Here’s Adi Ruiz’ 2009 piece on the influence of Dick Bradsell


With the news on social media this morning that UK bartender, Dick Bradsell, has passed away, here’s a 2009 piece written by Adi Ruiz (Bulletin Place) which illustrates Bradsell’s outsized influence on the modern day bar scene.

“I need a drink to wake me up, then f*&% me up”

Awesome. If only I had punters dropping lines like that in my bar! Alas, I may be waiting a while because I don’t have the luxury of wayward supermodels dropping in on a whim – nor am I Dick Bradsell.

The quip above was allegedly the inspiration for a rousing bev created by Dick Bradsell on the spot to fit the bill (and flattering curves) of the supermodel in question.
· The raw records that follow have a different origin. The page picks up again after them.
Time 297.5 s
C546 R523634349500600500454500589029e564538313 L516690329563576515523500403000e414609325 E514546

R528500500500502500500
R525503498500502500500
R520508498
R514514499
The bar was Fred’s Bar, in Soho – a breeding ground for much of Dick’s creativity. The tipple created that night quickly gained fame and became a signature drink at Pharmacy in Notting Hill, a bar which Dick co-opened with, bad boy artist of note, Damien Hirst. The beverage was the Pharmaceutical Stimulant, or humble vodka espresso martini if you will.


When we read or hear about such awesome anecdotes, we see the birth pangs of a modern classic cocktail. The stuff of legends. To Dick, it’s just another highlight from a life littered with similar tales, cocktail pioneering, parties and fame.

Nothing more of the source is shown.